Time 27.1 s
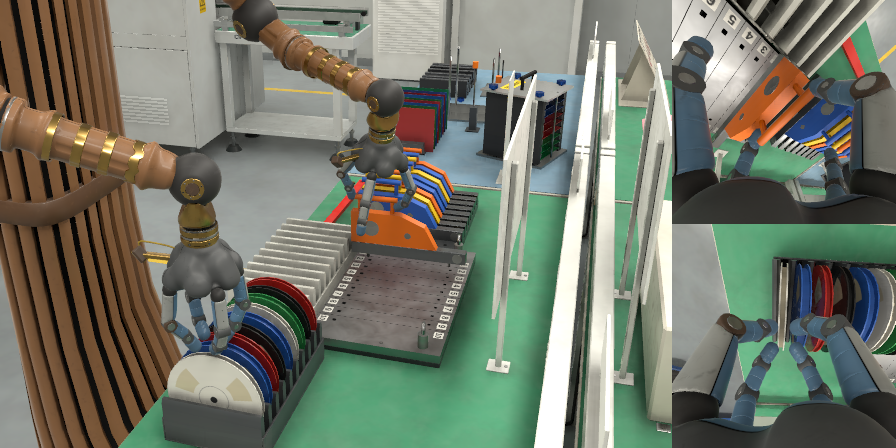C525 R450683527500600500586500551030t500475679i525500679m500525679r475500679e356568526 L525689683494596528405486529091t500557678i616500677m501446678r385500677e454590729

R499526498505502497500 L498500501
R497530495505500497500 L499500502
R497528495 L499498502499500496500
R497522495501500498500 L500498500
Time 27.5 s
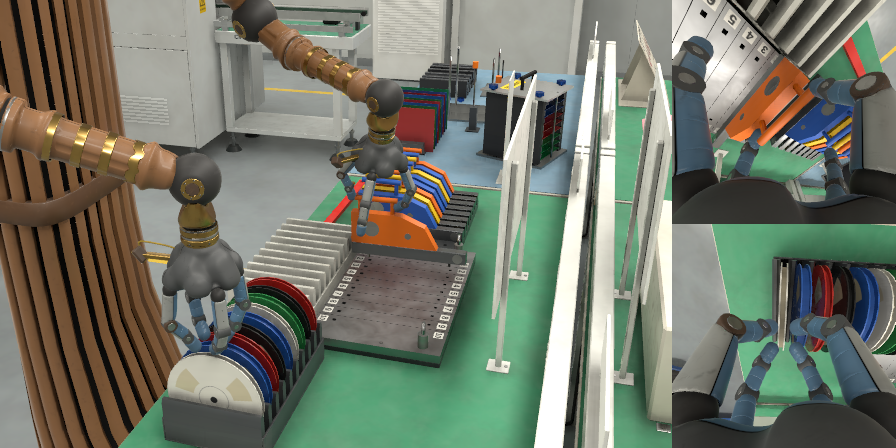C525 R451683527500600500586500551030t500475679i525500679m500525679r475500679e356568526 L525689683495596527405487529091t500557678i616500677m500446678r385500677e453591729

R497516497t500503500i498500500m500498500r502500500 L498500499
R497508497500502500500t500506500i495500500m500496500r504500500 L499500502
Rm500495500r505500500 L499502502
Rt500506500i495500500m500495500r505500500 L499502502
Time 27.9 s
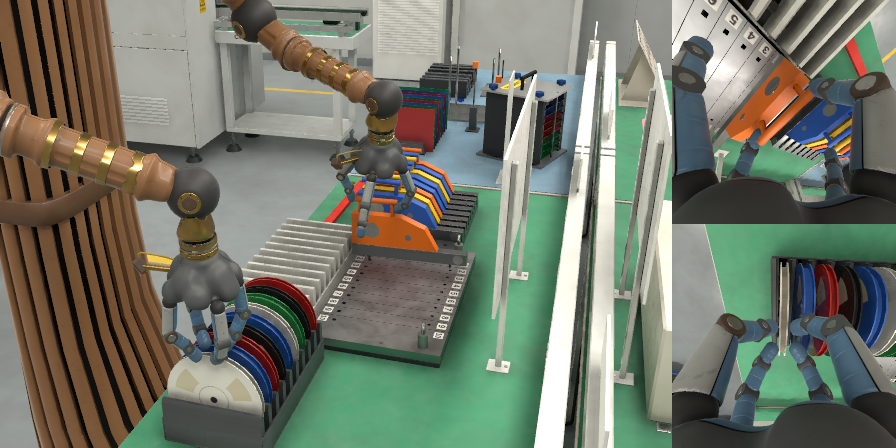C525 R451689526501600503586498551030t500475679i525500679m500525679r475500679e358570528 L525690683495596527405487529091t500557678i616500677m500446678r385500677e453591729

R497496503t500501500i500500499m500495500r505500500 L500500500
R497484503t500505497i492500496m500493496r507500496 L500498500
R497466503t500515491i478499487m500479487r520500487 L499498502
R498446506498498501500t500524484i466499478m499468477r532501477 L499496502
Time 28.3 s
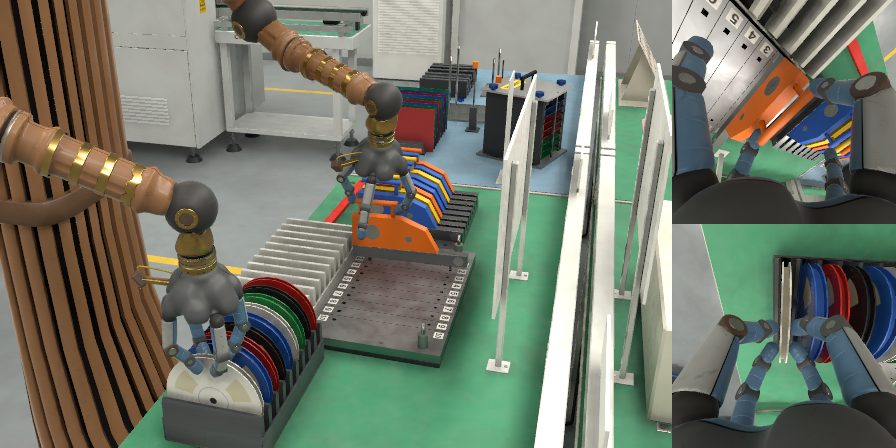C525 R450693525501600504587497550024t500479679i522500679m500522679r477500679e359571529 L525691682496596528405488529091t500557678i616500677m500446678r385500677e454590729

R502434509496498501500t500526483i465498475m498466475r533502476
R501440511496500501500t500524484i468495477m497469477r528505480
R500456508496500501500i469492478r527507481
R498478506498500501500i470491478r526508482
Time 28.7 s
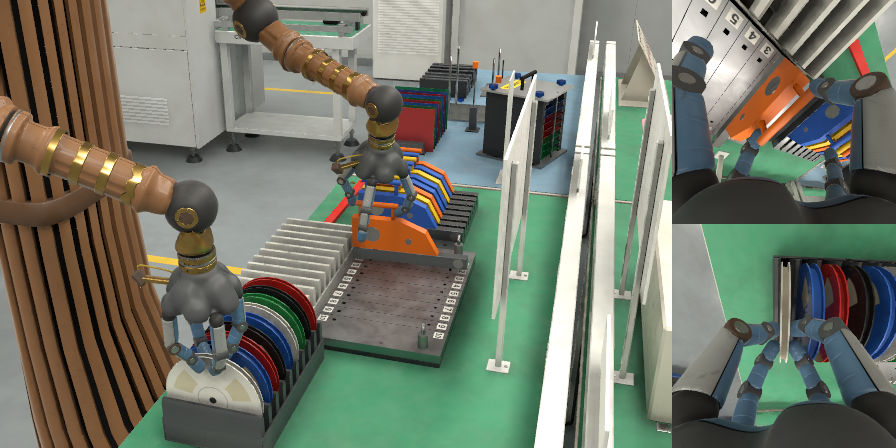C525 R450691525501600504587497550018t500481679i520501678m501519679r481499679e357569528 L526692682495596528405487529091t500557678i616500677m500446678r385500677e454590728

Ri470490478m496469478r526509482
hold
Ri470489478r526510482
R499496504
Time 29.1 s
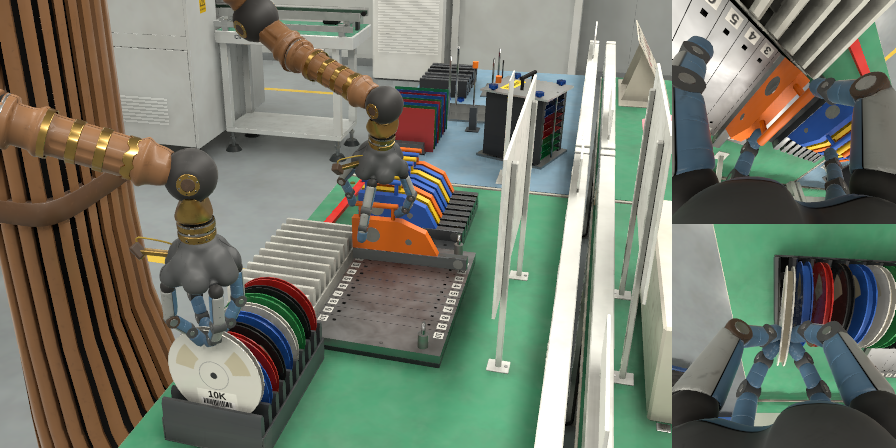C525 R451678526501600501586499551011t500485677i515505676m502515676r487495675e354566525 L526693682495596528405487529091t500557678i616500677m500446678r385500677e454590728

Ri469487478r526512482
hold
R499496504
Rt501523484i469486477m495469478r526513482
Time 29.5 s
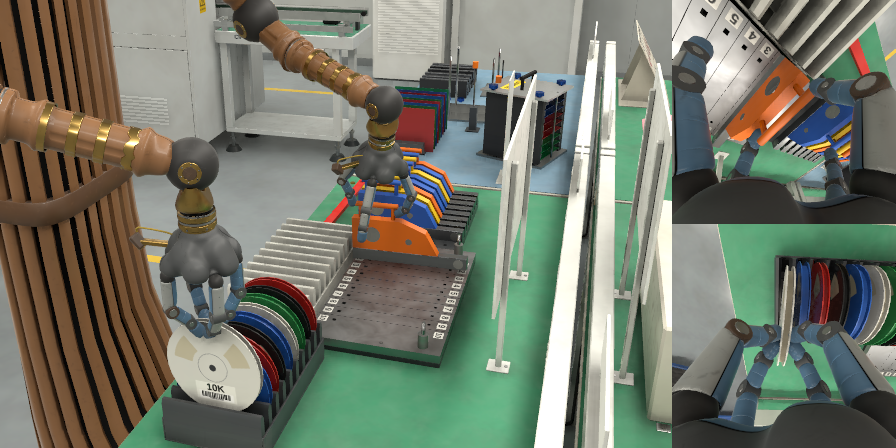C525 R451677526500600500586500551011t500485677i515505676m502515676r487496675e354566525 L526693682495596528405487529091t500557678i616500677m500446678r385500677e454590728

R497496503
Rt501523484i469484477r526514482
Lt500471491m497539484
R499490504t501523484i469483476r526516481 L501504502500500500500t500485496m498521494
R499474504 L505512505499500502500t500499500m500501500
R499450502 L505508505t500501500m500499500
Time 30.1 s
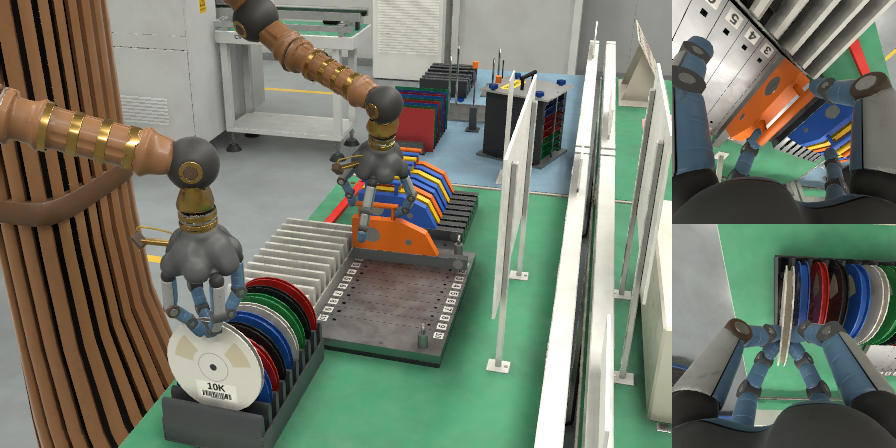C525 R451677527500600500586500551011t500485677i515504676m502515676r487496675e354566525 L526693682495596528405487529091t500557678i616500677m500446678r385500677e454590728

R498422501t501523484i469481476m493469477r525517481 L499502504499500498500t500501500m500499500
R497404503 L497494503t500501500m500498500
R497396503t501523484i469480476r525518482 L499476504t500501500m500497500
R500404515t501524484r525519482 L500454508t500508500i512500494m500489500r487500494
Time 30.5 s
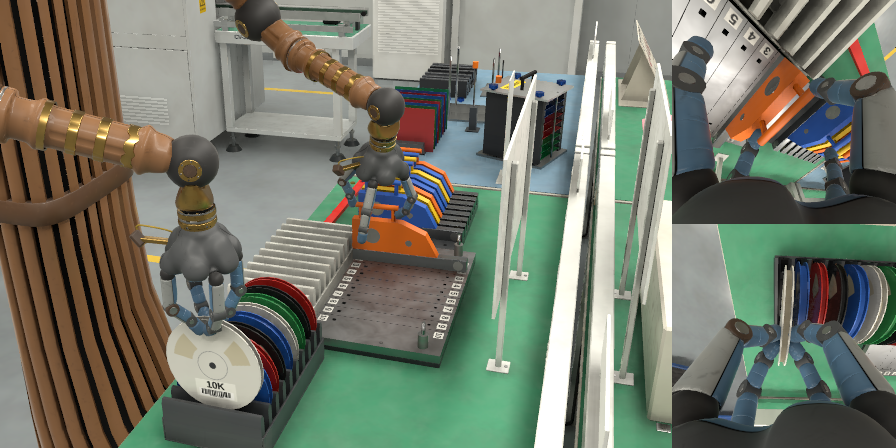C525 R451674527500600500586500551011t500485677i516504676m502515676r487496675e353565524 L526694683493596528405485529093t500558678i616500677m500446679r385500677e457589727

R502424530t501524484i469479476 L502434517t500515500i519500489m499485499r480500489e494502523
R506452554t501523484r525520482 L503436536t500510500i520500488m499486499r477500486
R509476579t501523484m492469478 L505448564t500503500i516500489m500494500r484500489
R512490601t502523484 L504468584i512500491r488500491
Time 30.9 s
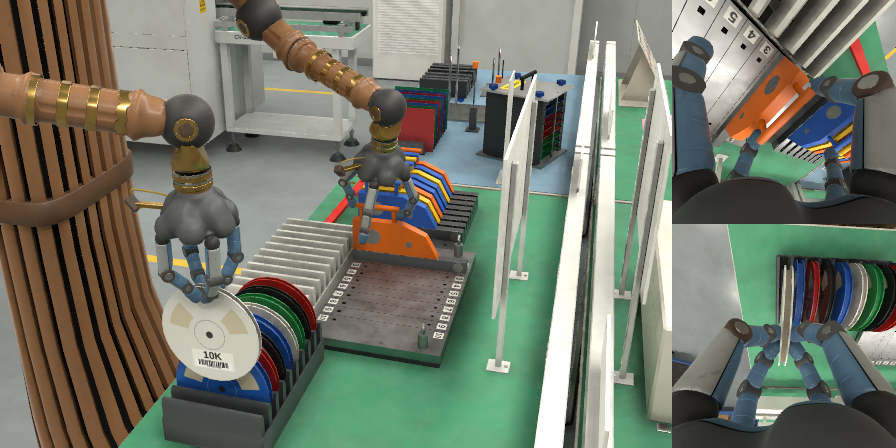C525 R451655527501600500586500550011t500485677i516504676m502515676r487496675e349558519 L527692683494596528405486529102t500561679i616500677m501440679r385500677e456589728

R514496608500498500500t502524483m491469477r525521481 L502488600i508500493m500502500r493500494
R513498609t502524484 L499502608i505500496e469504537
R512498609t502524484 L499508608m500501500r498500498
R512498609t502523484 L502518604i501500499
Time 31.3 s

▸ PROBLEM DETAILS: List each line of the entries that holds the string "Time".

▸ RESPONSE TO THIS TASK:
Time 27.1 s
Time 27.5 s
Time 27.9 s
Time 28.3 s
Time 28.7 s
Time 29.1 s
Time 29.5 s
Time 30.1 s
Time 30.5 s
Time 30.9 s
Time 31.3 s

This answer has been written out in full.